Because the GIL is released during parsing, threads parse concurrently and
speedup scales with core count. Efficiency is sub-linear: thread management,
memory bandwidth, and the Python code between records all take their share.
Measure with your own files to find the practical ceiling on your hardware.

Use multi-threading when processing multiple independent files. For single
files, use `ProducerConsumerPipeline`.

---

## Upgrade Considerations

### When pymrrc provides clear benefit:

- Processing large files (100k+ records)
- MARC processing is a bottleneck in your workflow
- You need multi-threading for parallel file processing

### When pymrrc may not be necessary:

- Pure Python environment required (no C extensions)
- Deeply integrated custom code with pymarc internals
- Processing very small files (< 1k records)

---

## Benchmark Selection

### Which benchmark matches my use case?

- **Raw reading** (`test_benchmark_reading.py`): best case for mrrc
- **Reading + field extraction** (`test_benchmark_reading.py`): typical use
- **Round-trip read + write** (`test_benchmark_writing.py`): format conversion
- **Parallel processing** (`test_benchmark_parallel.py`,
  `test_benchmark_pipeline_parallel.py`): processing many files or one large
  file with threads (local runs only — see [Results](results.md))

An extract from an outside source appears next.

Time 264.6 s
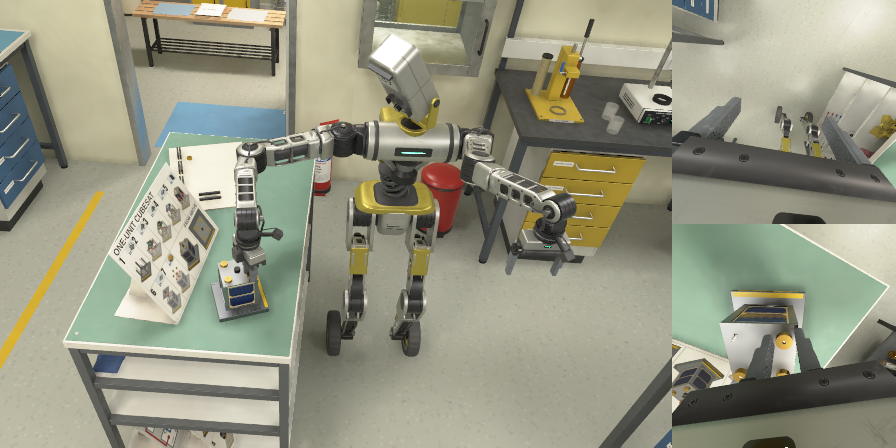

### What does "rec/s" mean?

Records per second. Higher is better. Throughput depends on hardware, record
size, and what your code does with each record — measure on your own data.

---

## GIL and Threading

### What is the GIL?

Global Interpreter Lock. Python's mechanism to make the interpreter
thread-safe. Only one thread can execute Python bytecode at a time. When one
thread releases the GIL, other threads can run.

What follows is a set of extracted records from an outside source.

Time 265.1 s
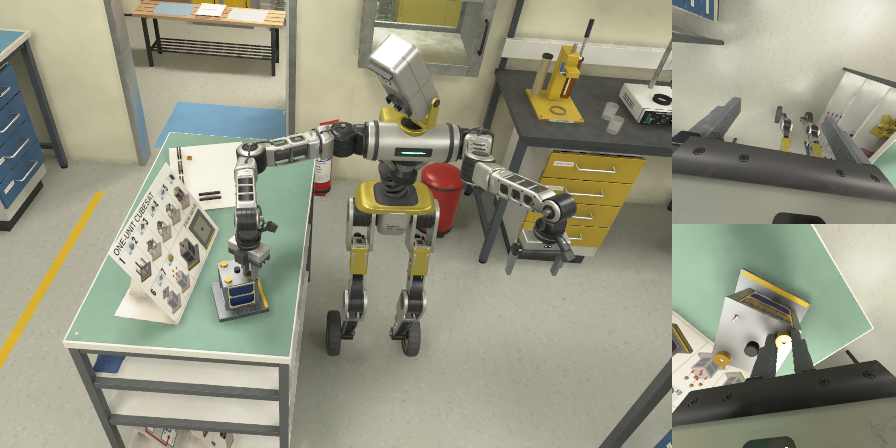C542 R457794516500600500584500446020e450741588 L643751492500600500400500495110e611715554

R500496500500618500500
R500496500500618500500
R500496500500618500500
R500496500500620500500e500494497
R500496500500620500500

### Does pymrrc release the GIL?

Yes. During record parsing, the GIL is released via `py.detach()`. This
happens automatically with every `read_record()` call.

### Do I need to think about the GIL?

No. In single-threaded mode, it's automatic and transparent. In
multi-threaded mode, the GIL release enables concurrent parsing.

### What happens if I share a reader across threads?

Undefined behavior. The reader is not thread-safe. Create a new reader per
thread.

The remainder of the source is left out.